CC @Helge_Hess1/@tanner0101/@IanPartridge for the existing Redis drivers.

johannesweiss · April 1, 2019, 5:19pm

Thank you for your propsal!

I have a question about this function signature. This suggests that operation can return a value of any type but that surprises me because we can't transform any type into a RESPValue. Am I missing something?

Helge_Hess1 · April 1, 2019, 5:23pm

Just for reference (I don't plan to submit anything, nor do I think I qualify as a single person vendor ), my implementations are over here:

swift-nio-redis, this is just the RESP parser/encoder and a pipeline setup. It intentionally doesn't do any connection management so it is useful in arbitrary setups. Including on the server side.
swift-nio-redis-client, this is building on top of swift-nio-redis and adds a Node.js like API, including the related connection management API. Has PubSub. Also supports promises.
redi/s, my swift-nio-redis based Redi/S server. This is benchmarked against the C server and I optimised it as far as I could at the time, I should try again w/ Swift 5

IMO the implementation is decent and highly optimised and profiled against Redi/S. The RESP and client module works with both, NIO 1/2 and and Swift 4/5, I think I didn't port Redi/S to 5/NIO-2 yet.

I think we discussed that before, IMO it is nice if the protocol encoders/decoders are at least kept in separate modules.

Also I'd very much prefer to see (and strongly recommend to build) a common NIO connection handling and pooling library before clients are added. Otherwise we end up with N different implementations. (If high level clients are to be added to NIO in the first place, which IMO is debatable, I'd prefer to include just protocol implementations in the spirit of NIOHTTP1/2/WebSocket).
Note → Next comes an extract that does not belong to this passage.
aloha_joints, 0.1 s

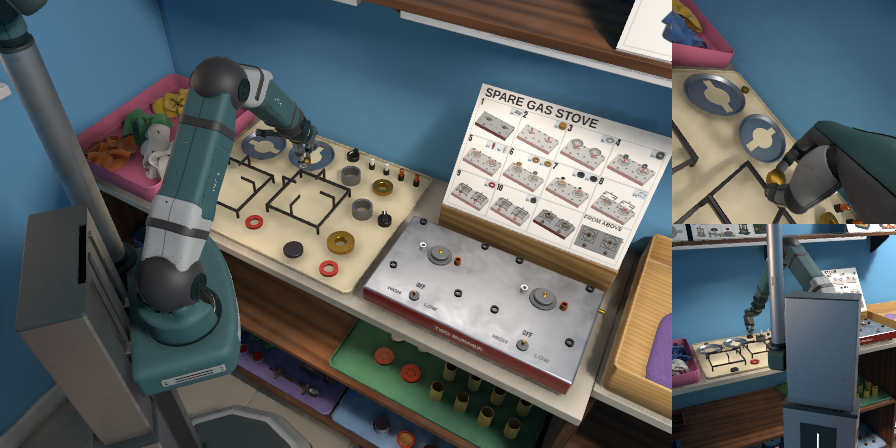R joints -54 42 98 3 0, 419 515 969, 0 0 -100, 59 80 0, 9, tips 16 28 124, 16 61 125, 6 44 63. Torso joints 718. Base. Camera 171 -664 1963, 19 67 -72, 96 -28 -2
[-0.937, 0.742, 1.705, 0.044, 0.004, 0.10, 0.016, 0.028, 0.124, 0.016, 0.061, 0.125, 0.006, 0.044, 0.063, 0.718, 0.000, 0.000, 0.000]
johannesweiss · April 1, 2019, 5:27pm

Totally everybody can suggest libraries. To move forward to the later SSWG maturity stages there is a requirement of having a few committers and probably also a 'sponsor' from the SSWG just in case you'd walk away from your project or in case there's a bad security vulnerability whilst you're on a long holiday.
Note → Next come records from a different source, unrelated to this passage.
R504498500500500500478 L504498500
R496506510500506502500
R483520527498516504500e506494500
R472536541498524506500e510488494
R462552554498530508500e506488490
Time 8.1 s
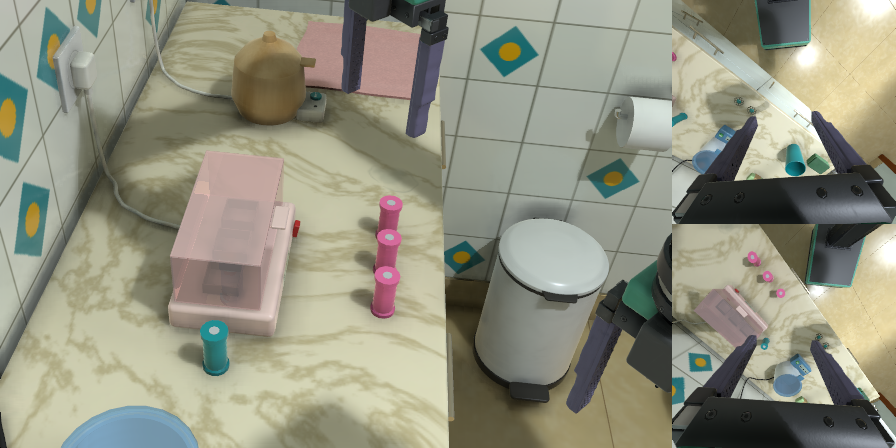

Helge_Hess1 · April 1, 2019, 5:31pm

I think this is incorrect. Redis strings should always be treated as arbitrary Data objects, even a simple string doesn't have to be UTF-8, could be Latin-1 as well. They call them "strings", but they are Data objects really.

case bulkString([UInt8])

I think it is desirable to keep this as a ByteBuffer/ByteBuffer slice. Again, just for reference I have this thing:

public enum RESPValue {
  case simpleString(ByteBuffer)
  case bulkString  (ByteBuffer?)
  case integer     (Int)
  case array       (ContiguousArray<RESPValue>?)
  case error       (RESPError)
}

Mordil · April 1, 2019, 5:40pm

The function signature does allow that possibility, but is documented as "undefined behavior" in a sense - as the purpose of this callback is to have access to the RedisClient for invoking commands.

RedisPipeline implements RedisClient to handle the enqueuing of commands through send(command:with:).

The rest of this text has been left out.